Tifariti est une localité qui se situe dans la zone tampon (un no man’s land) déclaré officiellement en 1990 à l’issue de l’adoption du plan de règlement par les Nations Unies. Il faut aussi ajouter que les arrangements techniques établis par la MINURSO pour assurer le plein respect du cessez-le-feu, proclamé le 6 septembre 1991, devaient lui permettre de veiller à ce que la zone dite : «à l’Est du Mur», évacuée par le Royaume du Maroc, soit exempte de toute présence militaire ou installations civiles.

C’est sur cet espace de no man’s land que le Polisario veut organiser des rassemblements en faisant déplacer des centaines de personnes et en assurant leur encadrement par des éléments militaires, habillés en civil pour la circonstance.

Dans ses manœuvres de diversion, le Mouvement séparatiste du Polisario est aidé par son principal et traditionnel soutien (l’Algérie).
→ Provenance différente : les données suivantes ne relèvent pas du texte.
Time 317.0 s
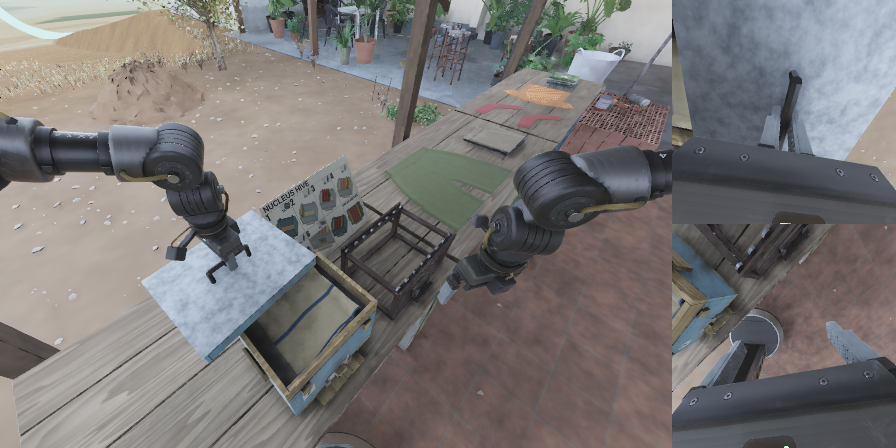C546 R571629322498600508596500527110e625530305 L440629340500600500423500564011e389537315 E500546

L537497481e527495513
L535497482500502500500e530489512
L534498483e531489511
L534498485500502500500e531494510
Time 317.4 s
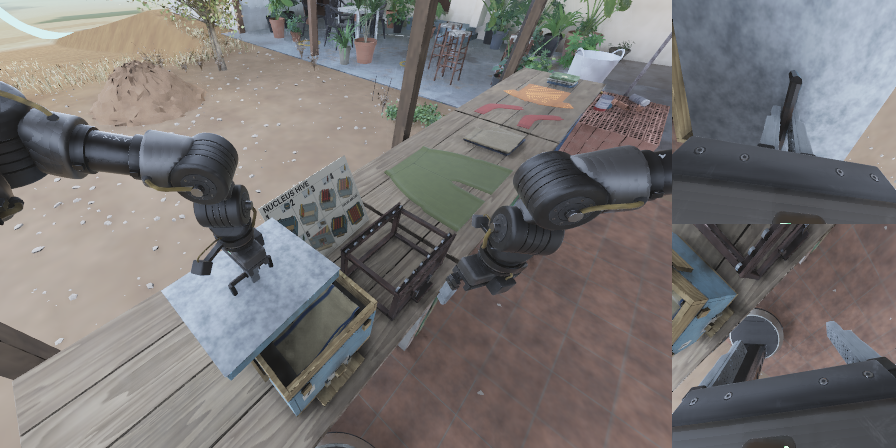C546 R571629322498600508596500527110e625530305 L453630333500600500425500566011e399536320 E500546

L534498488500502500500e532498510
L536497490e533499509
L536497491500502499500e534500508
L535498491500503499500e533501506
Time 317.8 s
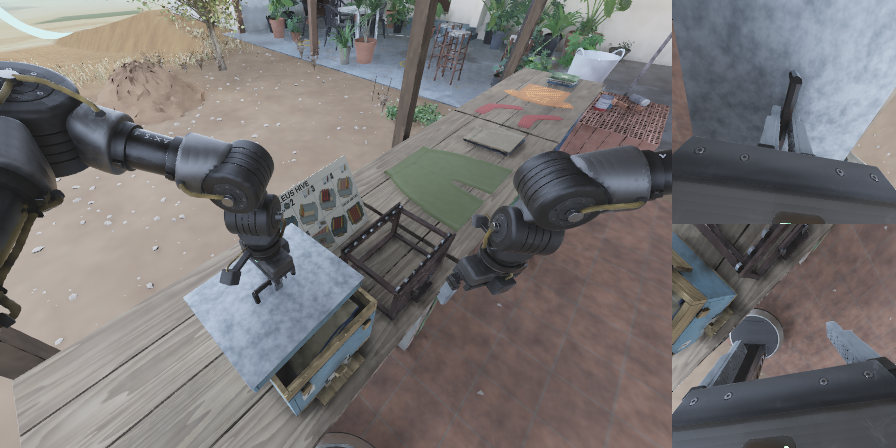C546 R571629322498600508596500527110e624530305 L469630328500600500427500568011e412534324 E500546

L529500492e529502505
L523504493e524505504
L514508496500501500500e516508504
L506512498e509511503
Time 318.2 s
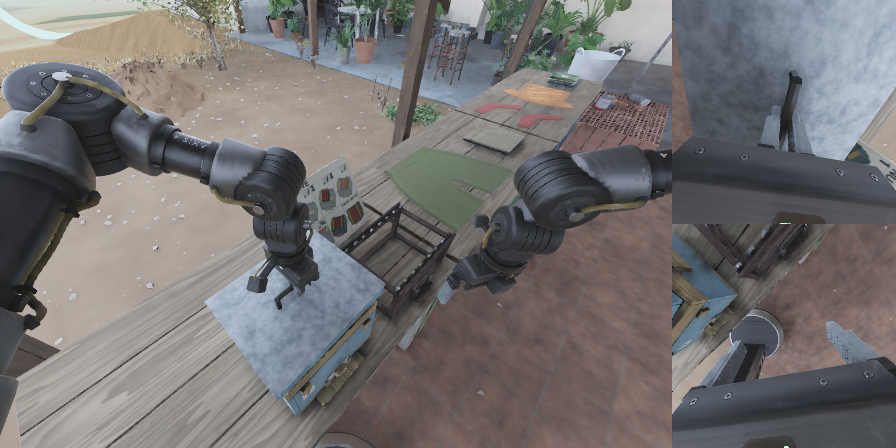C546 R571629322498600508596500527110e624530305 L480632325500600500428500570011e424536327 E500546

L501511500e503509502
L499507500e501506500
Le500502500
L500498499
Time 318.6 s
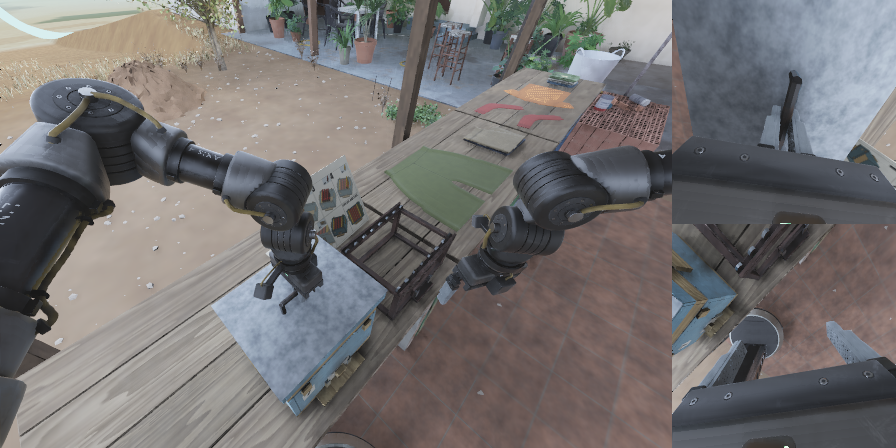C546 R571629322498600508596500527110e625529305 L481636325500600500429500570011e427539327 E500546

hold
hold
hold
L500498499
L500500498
Déjà, le secrétaire général de l’ONU a tenu à faire savoir aux responsables du Front Polisario que le fait de vouloir organiser son 12e congrès dans la zone tampon en faisant déplacer des centaines de personnes et assurer leur encadrement par des éléments militaires, habillés en civil pour la circonstance «constituent une violation de l’accord militaire N°1» (rapport S/2005/254 du 19 avril 2005 et S/2007/207 du 30 avril 2007 et «contribuent une exacerbation des tensions sur le terrain et peuvent provoquer une détérioration de la situation le long du mur de défense» (rapport S/2005/648 du 13 octobre 2005).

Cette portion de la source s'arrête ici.